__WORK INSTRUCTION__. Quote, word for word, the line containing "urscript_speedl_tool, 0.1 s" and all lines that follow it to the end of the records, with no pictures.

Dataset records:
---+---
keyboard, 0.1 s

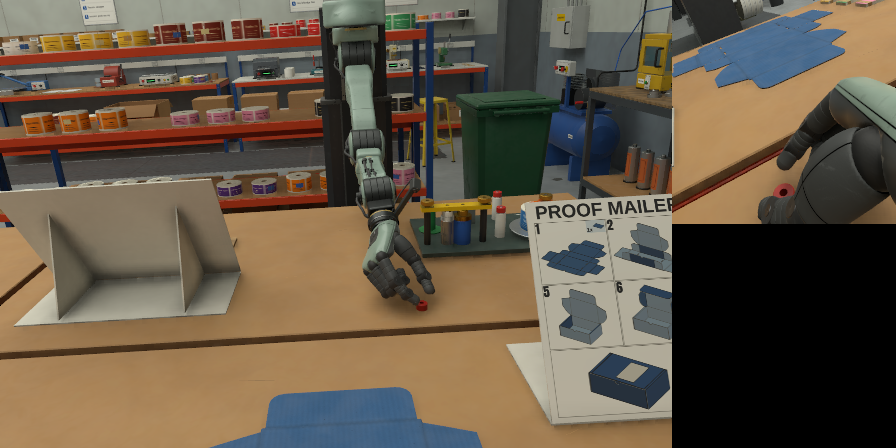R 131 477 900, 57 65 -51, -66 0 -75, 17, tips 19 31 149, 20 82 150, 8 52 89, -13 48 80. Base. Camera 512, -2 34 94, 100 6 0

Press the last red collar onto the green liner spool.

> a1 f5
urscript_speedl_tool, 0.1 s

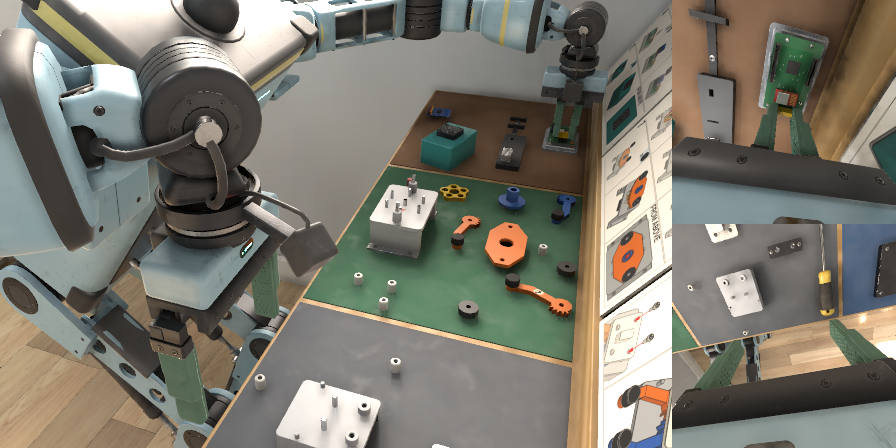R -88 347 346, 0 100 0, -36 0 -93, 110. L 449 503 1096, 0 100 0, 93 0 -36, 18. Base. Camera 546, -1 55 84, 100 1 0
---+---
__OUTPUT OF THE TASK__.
urscript_speedl_tool, 0.1 s

R -88 347 346, 0 100 0, -36 0 -93, 110. L 449 503 1096, 0 100 0, 93 0 -36, 18. Base. Camera 546, -1 55 84, 100 1 0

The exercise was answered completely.